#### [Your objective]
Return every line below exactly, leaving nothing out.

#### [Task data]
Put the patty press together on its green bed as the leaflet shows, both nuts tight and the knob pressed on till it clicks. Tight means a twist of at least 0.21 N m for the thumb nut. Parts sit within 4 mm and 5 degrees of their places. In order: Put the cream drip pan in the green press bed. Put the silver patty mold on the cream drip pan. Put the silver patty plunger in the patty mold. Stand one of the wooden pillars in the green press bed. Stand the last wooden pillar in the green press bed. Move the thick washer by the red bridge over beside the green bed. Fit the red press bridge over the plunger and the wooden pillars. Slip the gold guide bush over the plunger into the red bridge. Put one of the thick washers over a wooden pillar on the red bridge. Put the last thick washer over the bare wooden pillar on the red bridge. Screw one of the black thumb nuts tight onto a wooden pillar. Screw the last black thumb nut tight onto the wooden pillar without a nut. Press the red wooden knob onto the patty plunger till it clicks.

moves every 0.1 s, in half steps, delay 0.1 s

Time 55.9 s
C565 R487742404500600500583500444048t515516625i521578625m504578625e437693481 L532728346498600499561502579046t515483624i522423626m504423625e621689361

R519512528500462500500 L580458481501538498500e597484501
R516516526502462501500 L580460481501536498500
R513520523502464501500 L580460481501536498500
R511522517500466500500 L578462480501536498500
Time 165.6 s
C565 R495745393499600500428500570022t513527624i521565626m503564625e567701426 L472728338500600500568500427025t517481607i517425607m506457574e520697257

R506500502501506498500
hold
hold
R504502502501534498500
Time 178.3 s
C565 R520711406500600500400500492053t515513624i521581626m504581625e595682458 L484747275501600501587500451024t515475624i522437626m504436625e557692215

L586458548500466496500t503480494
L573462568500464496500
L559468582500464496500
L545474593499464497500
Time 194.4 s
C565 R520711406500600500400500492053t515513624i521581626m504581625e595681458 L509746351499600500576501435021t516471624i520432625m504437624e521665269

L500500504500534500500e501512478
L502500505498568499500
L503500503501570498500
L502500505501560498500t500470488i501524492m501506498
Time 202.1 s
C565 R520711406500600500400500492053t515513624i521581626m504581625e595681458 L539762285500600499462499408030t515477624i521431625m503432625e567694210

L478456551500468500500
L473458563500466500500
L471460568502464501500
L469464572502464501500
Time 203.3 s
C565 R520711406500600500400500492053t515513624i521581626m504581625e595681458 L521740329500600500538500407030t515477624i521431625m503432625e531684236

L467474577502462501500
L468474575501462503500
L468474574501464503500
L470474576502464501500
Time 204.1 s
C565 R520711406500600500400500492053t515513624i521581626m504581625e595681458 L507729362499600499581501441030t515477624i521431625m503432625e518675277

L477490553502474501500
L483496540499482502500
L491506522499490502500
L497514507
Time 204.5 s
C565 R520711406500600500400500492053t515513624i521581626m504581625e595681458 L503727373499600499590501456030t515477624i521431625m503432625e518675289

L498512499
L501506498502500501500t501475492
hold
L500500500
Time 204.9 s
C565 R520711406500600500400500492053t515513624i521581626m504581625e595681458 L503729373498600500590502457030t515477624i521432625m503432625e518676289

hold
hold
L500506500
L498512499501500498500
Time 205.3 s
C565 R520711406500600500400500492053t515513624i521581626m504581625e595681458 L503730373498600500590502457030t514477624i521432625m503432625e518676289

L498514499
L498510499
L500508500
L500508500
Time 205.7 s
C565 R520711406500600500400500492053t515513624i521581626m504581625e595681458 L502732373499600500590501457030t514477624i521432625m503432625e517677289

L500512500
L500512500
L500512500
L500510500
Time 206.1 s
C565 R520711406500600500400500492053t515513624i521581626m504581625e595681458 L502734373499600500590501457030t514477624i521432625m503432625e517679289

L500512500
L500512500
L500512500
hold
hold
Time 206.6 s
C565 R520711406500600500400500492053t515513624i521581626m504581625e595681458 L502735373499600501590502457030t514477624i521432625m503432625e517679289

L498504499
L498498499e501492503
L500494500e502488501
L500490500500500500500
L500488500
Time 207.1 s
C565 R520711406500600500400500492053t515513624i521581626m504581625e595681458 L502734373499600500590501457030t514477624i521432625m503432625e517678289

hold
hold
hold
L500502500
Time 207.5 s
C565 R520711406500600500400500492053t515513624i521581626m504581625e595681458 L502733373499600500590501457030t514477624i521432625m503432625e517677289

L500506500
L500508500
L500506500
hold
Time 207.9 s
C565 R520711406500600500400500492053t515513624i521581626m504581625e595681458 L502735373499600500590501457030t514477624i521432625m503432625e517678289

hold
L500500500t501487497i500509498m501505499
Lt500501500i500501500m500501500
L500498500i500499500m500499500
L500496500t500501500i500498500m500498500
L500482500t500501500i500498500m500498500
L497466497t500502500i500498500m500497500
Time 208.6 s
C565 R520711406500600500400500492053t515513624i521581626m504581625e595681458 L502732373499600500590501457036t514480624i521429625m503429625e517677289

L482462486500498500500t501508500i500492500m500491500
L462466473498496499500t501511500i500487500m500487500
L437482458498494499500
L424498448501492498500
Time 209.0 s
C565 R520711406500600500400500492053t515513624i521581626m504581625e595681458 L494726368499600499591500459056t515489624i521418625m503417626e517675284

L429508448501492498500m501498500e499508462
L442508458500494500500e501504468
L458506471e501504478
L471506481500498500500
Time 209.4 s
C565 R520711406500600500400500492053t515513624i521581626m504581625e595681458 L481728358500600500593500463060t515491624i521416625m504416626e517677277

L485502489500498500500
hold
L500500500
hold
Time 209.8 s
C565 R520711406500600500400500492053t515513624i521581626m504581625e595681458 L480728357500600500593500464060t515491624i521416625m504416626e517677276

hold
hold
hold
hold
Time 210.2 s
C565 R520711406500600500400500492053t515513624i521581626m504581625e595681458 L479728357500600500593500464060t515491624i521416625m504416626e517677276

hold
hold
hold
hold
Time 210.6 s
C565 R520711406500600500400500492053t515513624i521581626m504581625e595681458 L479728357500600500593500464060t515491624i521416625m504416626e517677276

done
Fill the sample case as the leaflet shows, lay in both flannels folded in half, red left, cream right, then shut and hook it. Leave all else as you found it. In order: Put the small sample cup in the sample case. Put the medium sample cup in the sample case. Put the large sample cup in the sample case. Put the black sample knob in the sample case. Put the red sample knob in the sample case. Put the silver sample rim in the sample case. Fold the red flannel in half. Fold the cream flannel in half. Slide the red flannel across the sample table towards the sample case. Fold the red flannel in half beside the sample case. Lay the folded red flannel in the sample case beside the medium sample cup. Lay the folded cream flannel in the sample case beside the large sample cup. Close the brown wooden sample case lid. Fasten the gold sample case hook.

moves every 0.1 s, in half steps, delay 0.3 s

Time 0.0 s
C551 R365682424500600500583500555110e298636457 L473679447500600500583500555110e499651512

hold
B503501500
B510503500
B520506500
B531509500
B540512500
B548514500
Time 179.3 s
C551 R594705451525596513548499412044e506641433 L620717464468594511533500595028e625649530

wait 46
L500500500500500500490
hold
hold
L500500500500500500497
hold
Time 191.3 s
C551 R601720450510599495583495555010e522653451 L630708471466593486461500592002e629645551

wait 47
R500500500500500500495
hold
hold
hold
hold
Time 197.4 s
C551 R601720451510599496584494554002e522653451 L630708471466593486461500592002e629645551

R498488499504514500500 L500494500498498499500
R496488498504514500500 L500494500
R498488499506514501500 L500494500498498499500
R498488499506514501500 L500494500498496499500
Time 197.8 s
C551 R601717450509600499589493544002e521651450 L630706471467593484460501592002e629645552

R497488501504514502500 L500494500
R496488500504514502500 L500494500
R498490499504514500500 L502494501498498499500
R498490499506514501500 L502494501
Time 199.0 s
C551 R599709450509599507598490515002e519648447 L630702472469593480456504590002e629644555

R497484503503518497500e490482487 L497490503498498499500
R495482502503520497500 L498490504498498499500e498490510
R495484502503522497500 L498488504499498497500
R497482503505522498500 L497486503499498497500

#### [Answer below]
Put the patty press together on its green bed as the leaflet shows, both nuts tight and the knob pressed on till it clicks. Tight means a twist of at least 0.21 N m for the thumb nut. Parts sit within 4 mm and 5 degrees of their places. In order: Put the cream drip pan in the green press bed. Put the silver patty mold on the cream drip pan. Put the silver patty plunger in the patty mold. Stand one of the wooden pillars in the green press bed. Stand the last wooden pillar in the green press bed. Move the thick washer by the red bridge over beside the green bed. Fit the red press bridge over the plunger and the wooden pillars. Slip the gold guide bush over the plunger into the red bridge. Put one of the thick washers over a wooden pillar on the red bridge. Put the last thick washer over the bare wooden pillar on the red bridge. Screw one of the black thumb nuts tight onto a wooden pillar. Screw the last black thumb nut tight onto the wooden pillar without a nut. Press the red wooden knob onto the patty plunger till it clicks.

moves every 0.1 s, in half steps, delay 0.1 s

Time 55.9 s
C565 R487742404500600500583500444048t515516625i521578625m504578625e437693481 L532728346498600499561502579046t515483624i522423626m504423625e621689361

R519512528500462500500 L580458481501538498500e597484501
R516516526502462501500 L580460481501536498500
R513520523502464501500 L580460481501536498500
R511522517500466500500 L578462480501536498500
Time 165.6 s
C565 R495745393499600500428500570022t513527624i521565626m503564625e567701426 L472728338500600500568500427025t517481607i517425607m506457574e520697257

R506500502501506498500
hold
hold
R504502502501534498500
Time 178.3 s
C565 R520711406500600500400500492053t515513624i521581626m504581625e595682458 L484747275501600501587500451024t515475624i522437626m504436625e557692215

L586458548500466496500t503480494
L573462568500464496500
L559468582500464496500
L545474593499464497500
Time 194.4 s
C565 R520711406500600500400500492053t515513624i521581626m504581625e595681458 L509746351499600500576501435021t516471624i520432625m504437624e521665269

L500500504500534500500e501512478
L502500505498568499500
L503500503501570498500
L502500505501560498500t500470488i501524492m501506498
Time 202.1 s
C565 R520711406500600500400500492053t515513624i521581626m504581625e595681458 L539762285500600499462499408030t515477624i521431625m503432625e567694210

L478456551500468500500
L473458563500466500500
L471460568502464501500
L469464572502464501500
Time 203.3 s
C565 R520711406500600500400500492053t515513624i521581626m504581625e595681458 L521740329500600500538500407030t515477624i521431625m503432625e531684236

L467474577502462501500
L468474575501462503500
L468474574501464503500
L470474576502464501500
Time 204.1 s
C565 R520711406500600500400500492053t515513624i521581626m504581625e595681458 L507729362499600499581501441030t515477624i521431625m503432625e518675277

L477490553502474501500
L483496540499482502500
L491506522499490502500
L497514507
Time 204.5 s
C565 R520711406500600500400500492053t515513624i521581626m504581625e595681458 L503727373499600499590501456030t515477624i521431625m503432625e518675289

L498512499
L501506498502500501500t501475492
hold
L500500500
Time 204.9 s
C565 R520711406500600500400500492053t515513624i521581626m504581625e595681458 L503729373498600500590502457030t515477624i521432625m503432625e518676289

hold
hold
L500506500
L498512499501500498500
Time 205.3 s
C565 R520711406500600500400500492053t515513624i521581626m504581625e595681458 L503730373498600500590502457030t514477624i521432625m503432625e518676289

L498514499
L498510499
L500508500
L500508500
Time 205.7 s
C565 R520711406500600500400500492053t515513624i521581626m504581625e595681458 L502732373499600500590501457030t514477624i521432625m503432625e517677289

L500512500
L500512500
L500512500
L500510500
Time 206.1 s
C565 R520711406500600500400500492053t515513624i521581626m504581625e595681458 L502734373499600500590501457030t514477624i521432625m503432625e517679289

L500512500
L500512500
L500512500
hold
hold
Time 206.6 s
C565 R520711406500600500400500492053t515513624i521581626m504581625e595681458 L502735373499600501590502457030t514477624i521432625m503432625e517679289

L498504499
L498498499e501492503
L500494500e502488501
L500490500500500500500
L500488500
Time 207.1 s
C565 R520711406500600500400500492053t515513624i521581626m504581625e595681458 L502734373499600500590501457030t514477624i521432625m503432625e517678289

hold
hold
hold
L500502500
Time 207.5 s
C565 R520711406500600500400500492053t515513624i521581626m504581625e595681458 L502733373499600500590501457030t514477624i521432625m503432625e517677289

L500506500
L500508500
L500506500
hold
Time 207.9 s
C565 R520711406500600500400500492053t515513624i521581626m504581625e595681458 L502735373499600500590501457030t514477624i521432625m503432625e517678289

hold
L500500500t501487497i500509498m501505499
Lt500501500i500501500m500501500
L500498500i500499500m500499500
L500496500t500501500i500498500m500498500
L500482500t500501500i500498500m500498500
L497466497t500502500i500498500m500497500
Time 208.6 s
C565 R520711406500600500400500492053t515513624i521581626m504581625e595681458 L502732373499600500590501457036t514480624i521429625m503429625e517677289

L482462486500498500500t501508500i500492500m500491500
L462466473498496499500t501511500i500487500m500487500
L437482458498494499500
L424498448501492498500
Time 209.0 s
C565 R520711406500600500400500492053t515513624i521581626m504581625e595681458 L494726368499600499591500459056t515489624i521418625m503417626e517675284

L429508448501492498500m501498500e499508462
L442508458500494500500e501504468
L458506471e501504478
L471506481500498500500
Time 209.4 s
C565 R520711406500600500400500492053t515513624i521581626m504581625e595681458 L481728358500600500593500463060t515491624i521416625m504416626e517677277

L485502489500498500500
hold
L500500500
hold
Time 209.8 s
C565 R520711406500600500400500492053t515513624i521581626m504581625e595681458 L480728357500600500593500464060t515491624i521416625m504416626e517677276

hold
hold
hold
hold
Time 210.2 s
C565 R520711406500600500400500492053t515513624i521581626m504581625e595681458 L479728357500600500593500464060t515491624i521416625m504416626e517677276

hold
hold
hold
hold
Time 210.6 s
C565 R520711406500600500400500492053t515513624i521581626m504581625e595681458 L479728357500600500593500464060t515491624i521416625m504416626e517677276

done
Fill the sample case as the leaflet shows, lay in both flannels folded in half, red left, cream right, then shut and hook it. Leave all else as you found it. In order: Put the small sample cup in the sample case. Put the medium sample cup in the sample case. Put the large sample cup in the sample case. Put the black sample knob in the sample case. Put the red sample knob in the sample case. Put the silver sample rim in the sample case. Fold the red flannel in half. Fold the cream flannel in half. Slide the red flannel across the sample table towards the sample case. Fold the red flannel in half beside the sample case. Lay the folded red flannel in the sample case beside the medium sample cup. Lay the folded cream flannel in the sample case beside the large sample cup. Close the brown wooden sample case lid. Fasten the gold sample case hook.

moves every 0.1 s, in half steps, delay 0.3 s

Time 0.0 s
C551 R365682424500600500583500555110e298636457 L473679447500600500583500555110e499651512

hold
B503501500
B510503500
B520506500
B531509500
B540512500
B548514500
Time 179.3 s
C551 R594705451525596513548499412044e506641433 L620717464468594511533500595028e625649530

wait 46
L500500500500500500490
hold
hold
L500500500500500500497
hold
Time 191.3 s
C551 R601720450510599495583495555010e522653451 L630708471466593486461500592002e629645551

wait 47
R500500500500500500495
hold
hold
hold
hold
Time 197.4 s
C551 R601720451510599496584494554002e522653451 L630708471466593486461500592002e629645551

R498488499504514500500 L500494500498498499500
R496488498504514500500 L500494500
R498488499506514501500 L500494500498498499500
R498488499506514501500 L500494500498496499500
Time 197.8 s
C551 R601717450509600499589493544002e521651450 L630706471467593484460501592002e629645552

R497488501504514502500 L500494500
R496488500504514502500 L500494500
R498490499504514500500 L502494501498498499500
R498490499506514501500 L502494501
Time 199.0 s
C551 R599709450509599507598490515002e519648447 L630702472469593480456504590002e629644555

R497484503503518497500e490482487 L497490503498498499500
R495482502503520497500 L498490504498498499500e498490510
R495484502503522497500 L498488504499498497500
R497482503505522498500 L497486503499498497500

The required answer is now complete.